Last year at this time was a very different and difficult time in my life. My life seemed to be falling apart: I had a newborn, was barely getting any sleep, was depressed, had just found out the truth about some of Martin's affairs (oh if I only knew...), and felt like I was standing on the edge of an impassable abyss. School seemed like a good distraction from everything else that was going on, even though I was nervous about it. Looking back, I don't know how I got through the first semester. In all honesty, I almost didn't. I came very close to having to go before "the committee" to fight for my spot in the program. Thankfully I got it together for 2nd semester and worked to my full potential.

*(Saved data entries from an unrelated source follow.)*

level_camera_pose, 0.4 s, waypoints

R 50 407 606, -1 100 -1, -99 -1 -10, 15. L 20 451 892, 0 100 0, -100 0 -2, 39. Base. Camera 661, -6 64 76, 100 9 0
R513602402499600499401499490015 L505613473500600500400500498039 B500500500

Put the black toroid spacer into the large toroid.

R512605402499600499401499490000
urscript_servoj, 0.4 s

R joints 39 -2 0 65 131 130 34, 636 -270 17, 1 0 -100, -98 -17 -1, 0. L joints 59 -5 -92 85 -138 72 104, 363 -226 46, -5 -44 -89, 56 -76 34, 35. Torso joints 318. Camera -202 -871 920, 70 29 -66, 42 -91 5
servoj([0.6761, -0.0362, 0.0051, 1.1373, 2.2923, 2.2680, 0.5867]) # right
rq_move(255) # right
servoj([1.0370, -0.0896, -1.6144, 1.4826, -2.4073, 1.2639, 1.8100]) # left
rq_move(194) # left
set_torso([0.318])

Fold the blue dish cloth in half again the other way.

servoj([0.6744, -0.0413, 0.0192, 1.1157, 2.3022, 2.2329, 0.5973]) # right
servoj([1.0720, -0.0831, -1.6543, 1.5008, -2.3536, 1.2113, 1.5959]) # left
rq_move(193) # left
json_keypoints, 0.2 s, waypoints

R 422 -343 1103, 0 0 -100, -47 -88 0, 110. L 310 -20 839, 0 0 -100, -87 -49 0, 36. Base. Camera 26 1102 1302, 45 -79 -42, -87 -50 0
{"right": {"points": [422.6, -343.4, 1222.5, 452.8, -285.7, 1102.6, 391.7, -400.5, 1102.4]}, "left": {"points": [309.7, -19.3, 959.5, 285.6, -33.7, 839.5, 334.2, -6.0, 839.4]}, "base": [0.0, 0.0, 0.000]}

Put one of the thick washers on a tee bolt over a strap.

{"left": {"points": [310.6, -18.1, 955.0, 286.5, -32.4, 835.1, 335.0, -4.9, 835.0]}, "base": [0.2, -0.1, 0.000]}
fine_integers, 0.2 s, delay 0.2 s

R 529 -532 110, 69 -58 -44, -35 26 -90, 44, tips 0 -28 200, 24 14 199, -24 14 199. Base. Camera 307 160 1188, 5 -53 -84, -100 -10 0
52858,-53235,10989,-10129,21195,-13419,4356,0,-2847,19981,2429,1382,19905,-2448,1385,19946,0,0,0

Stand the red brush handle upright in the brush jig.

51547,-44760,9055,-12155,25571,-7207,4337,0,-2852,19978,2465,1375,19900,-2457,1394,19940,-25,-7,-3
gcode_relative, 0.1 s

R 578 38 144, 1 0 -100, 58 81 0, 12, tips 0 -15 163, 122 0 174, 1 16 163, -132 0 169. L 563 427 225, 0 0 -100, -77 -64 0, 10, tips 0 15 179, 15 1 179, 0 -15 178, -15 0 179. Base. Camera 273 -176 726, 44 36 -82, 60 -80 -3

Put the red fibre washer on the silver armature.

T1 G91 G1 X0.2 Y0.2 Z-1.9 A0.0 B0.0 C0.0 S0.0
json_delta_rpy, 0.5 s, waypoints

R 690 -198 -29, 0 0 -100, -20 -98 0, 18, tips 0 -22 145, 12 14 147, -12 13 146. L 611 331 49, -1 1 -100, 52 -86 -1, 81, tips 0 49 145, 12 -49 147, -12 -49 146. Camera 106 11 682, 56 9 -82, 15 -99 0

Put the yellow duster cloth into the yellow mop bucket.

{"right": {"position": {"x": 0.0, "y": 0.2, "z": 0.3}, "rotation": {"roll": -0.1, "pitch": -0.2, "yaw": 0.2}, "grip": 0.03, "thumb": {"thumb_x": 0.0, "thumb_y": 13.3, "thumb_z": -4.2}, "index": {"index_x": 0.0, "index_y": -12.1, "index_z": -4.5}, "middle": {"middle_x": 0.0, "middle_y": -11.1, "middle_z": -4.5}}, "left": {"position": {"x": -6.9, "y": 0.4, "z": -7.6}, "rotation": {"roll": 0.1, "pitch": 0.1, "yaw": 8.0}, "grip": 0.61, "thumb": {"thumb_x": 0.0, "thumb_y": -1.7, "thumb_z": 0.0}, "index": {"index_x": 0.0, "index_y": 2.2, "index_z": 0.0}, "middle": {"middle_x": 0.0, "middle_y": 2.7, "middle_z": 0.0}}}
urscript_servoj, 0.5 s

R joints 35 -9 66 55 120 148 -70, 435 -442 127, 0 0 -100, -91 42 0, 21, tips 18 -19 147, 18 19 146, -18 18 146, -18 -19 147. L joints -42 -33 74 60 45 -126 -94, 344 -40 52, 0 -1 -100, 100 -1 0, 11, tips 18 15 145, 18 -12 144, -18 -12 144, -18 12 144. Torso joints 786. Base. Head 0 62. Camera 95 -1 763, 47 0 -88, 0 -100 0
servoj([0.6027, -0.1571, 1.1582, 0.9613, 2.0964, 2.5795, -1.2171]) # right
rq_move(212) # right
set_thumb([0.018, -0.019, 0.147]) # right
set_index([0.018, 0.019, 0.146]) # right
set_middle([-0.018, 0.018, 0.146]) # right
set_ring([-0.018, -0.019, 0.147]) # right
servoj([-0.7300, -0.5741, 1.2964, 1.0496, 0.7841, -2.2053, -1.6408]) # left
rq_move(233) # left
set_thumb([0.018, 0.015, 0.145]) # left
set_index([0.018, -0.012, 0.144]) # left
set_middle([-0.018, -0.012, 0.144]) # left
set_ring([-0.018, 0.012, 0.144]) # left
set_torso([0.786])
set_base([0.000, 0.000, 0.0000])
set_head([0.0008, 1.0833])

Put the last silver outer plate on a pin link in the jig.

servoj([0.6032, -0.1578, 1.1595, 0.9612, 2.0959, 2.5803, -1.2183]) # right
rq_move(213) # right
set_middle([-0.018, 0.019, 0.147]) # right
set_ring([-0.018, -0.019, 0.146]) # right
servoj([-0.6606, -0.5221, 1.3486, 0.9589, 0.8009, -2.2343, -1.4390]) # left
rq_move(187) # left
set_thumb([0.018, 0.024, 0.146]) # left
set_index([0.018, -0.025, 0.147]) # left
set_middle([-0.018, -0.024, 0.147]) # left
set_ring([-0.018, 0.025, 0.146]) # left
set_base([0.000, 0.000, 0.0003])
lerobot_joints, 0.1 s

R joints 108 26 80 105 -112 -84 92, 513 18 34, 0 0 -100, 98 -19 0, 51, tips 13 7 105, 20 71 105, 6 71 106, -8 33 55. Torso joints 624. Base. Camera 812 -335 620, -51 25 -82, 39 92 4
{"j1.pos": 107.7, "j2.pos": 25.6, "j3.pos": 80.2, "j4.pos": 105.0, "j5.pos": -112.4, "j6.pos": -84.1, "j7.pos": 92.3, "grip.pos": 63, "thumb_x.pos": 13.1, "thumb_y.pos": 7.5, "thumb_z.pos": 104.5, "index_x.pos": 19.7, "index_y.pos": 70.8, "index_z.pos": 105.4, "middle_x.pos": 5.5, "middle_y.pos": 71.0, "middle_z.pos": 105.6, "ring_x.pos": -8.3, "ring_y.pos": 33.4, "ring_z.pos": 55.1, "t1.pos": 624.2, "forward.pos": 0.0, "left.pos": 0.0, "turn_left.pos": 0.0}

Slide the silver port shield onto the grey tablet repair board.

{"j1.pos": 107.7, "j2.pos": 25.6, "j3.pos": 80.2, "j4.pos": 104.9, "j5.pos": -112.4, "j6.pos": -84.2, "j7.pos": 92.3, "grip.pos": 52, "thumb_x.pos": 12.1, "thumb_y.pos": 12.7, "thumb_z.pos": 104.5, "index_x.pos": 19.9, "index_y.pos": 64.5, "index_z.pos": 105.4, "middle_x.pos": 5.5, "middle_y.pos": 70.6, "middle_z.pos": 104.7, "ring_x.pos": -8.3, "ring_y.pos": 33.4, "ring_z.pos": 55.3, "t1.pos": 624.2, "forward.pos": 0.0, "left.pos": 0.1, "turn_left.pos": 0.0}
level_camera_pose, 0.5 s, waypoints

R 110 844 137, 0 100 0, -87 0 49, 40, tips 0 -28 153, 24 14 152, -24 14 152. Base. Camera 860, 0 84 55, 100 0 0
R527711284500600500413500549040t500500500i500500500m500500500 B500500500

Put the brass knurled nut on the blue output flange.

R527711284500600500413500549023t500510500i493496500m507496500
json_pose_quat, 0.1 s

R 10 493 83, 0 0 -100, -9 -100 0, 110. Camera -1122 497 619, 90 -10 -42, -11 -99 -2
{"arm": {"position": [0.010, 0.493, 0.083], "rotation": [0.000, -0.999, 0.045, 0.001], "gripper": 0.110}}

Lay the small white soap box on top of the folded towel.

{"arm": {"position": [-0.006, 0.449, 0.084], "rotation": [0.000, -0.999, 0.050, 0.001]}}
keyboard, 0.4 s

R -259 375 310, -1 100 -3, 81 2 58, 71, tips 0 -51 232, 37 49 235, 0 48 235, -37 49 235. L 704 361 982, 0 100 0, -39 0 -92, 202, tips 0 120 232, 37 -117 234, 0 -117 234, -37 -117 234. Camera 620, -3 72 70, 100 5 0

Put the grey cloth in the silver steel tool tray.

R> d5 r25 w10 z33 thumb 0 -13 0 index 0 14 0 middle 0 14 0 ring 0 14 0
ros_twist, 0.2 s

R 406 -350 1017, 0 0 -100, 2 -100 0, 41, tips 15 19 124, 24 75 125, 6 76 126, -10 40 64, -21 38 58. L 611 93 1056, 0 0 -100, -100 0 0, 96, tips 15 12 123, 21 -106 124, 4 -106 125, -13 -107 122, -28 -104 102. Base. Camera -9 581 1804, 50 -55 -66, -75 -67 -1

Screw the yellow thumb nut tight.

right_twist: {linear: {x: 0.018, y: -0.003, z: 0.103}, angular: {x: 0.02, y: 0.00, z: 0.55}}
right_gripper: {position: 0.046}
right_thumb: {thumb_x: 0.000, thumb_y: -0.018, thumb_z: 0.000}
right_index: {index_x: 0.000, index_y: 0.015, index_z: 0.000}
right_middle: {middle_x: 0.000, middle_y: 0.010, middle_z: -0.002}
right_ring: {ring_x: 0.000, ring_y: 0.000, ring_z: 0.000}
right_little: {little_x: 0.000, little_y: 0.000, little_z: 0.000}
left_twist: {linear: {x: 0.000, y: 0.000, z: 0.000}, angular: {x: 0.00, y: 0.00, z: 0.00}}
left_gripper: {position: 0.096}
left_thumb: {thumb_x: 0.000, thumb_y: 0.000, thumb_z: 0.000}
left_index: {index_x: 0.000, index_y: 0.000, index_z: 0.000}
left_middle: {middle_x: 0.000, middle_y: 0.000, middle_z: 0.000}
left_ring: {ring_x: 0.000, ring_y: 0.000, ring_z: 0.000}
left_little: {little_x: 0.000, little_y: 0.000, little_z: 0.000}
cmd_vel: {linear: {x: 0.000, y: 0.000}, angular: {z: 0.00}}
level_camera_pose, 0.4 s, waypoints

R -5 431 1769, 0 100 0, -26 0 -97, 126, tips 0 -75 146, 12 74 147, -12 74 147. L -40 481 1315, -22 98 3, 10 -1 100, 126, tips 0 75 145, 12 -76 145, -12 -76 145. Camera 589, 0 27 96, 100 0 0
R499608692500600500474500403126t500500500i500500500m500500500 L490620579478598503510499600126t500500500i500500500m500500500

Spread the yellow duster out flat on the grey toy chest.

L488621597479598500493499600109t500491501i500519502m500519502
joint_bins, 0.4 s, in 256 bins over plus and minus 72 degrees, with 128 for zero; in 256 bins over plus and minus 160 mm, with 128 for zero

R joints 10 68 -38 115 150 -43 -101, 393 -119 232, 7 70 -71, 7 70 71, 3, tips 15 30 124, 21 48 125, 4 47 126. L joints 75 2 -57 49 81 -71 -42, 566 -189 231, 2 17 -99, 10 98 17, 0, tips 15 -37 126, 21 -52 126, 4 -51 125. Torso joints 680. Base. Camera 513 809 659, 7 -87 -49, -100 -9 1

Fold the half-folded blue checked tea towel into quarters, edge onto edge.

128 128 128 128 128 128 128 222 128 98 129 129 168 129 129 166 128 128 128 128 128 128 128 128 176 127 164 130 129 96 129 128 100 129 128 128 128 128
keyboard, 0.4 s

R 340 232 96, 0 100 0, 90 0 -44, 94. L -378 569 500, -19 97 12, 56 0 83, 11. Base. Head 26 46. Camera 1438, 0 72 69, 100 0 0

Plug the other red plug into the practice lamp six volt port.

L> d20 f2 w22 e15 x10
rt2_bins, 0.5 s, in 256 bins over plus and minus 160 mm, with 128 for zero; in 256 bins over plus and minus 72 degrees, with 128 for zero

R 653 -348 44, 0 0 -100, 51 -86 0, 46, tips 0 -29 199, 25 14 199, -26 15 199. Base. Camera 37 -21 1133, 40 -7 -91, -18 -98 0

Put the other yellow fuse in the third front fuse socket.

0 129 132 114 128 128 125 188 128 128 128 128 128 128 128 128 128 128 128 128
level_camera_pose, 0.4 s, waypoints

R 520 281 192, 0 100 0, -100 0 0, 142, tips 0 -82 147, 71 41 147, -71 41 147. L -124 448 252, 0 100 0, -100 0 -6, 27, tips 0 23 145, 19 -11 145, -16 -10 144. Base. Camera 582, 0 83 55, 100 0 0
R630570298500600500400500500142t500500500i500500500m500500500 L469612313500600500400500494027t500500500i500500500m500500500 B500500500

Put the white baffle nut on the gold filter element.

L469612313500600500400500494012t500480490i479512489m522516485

In worrying about this upcoming (3rd) semester, I can't help but reflect on the past year. One thing that I've come to realize is that I've been leaning far too heavily on myself and trying to do too much under my own power. I'm scared for school to start because I just don't know if I can handle it all again. But then I think back and realize that it hasn't been through my own power that I've gotten this far. God has been with me every step of the way, and if I re-learn to lean on Him and His wisdom things will go much more smoothly. So it is in every aspect of life. I don't like the path my life has taken, and unfortunately I've been trying to fix things that are beyond my understanding too much to really move in the direction God has been trying to lead me.

I don't really have a smooth way to end this post, these were the most coherent thoughts that I could pull out of my brain the whole day. Hopefully this fog will lift in the next 12 days...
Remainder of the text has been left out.